2. Despite past activities such as the Partial Agreement in the Social and Public Health Field and work on consumer health and food quality, the Council of Europe is today less present in this area, in which the European Union now takes the lead in the development of food law, with the focus on food safety and consumer protection.
3. The Assembly considers that in addition to legislation on food safety and consumer protection, there is scope for adopting a more comprehensive approach that reflects the full complexity of the issues associated with access to food as a fundamental right.
4. The Assembly is convinced that only a holistic human rights-based approach, centred on the right to food, can ensure the transition to sustainable and inclusive food systems.
5. The Assembly highlights in this respect that the right to food is recognised in international law as an autonomous human right, interdependent and indivisible with other human rights (in particular the right to an adequate standard of living, the right to a healthy environment, the right to water, the right to health, the rights of farmers and the rights of workers in food systems).
6. The human rights framework, which has thus developed in international law, places the requirements of food availability, accessibility, sustainability and adequacy at the heart of the approach. It is based on the principles of participation, accountability, non-discrimination, transparency, human dignity, the rule of law and solidarity. It also pays particular attention to inequalities at all stages of the food chain and makes it possible to define the shared rights, duties and responsibilities of States, the food industry and, potentially, individuals.
7. The Assembly believes that this approach, fully in line with the core values of the Council of Europe, is an essential lever which the Council of Europe, together with other international organisations, should (re)activate as a basis to work for the right to food for all.

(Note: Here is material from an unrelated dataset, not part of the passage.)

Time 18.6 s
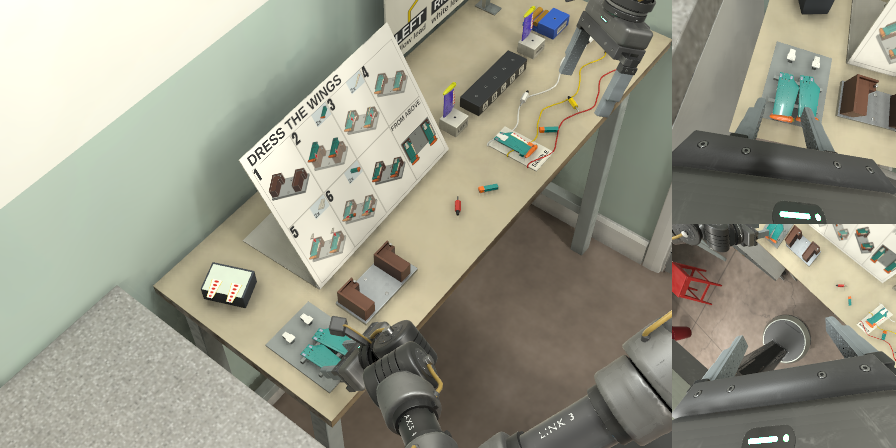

8. In this context, the Assembly recommends that the Committee of Ministers:
8.1 reclaim the subject of the right to food as an autonomous right that is interdependent with the right to a healthy environment, for example by including it in the building blocks of the new Council of Europe strategy for the environment, which was announced in 2024 on the basis of Appendix V of the Final Declaration of the 4th Summit of Heads of State and Government of the Council of Europe (Reykjavik, 16-17 May 2023);
8.2 re-establish institutional synergies with the Food and Agriculture Organization of the United Nations (FAO) and the World Health Organization in order to identify areas of complementarity;
8.3 invite the Steering Committee for Human Rights to consider the possibility of supplementing the Organisation’s normative framework to guarantee the right to food.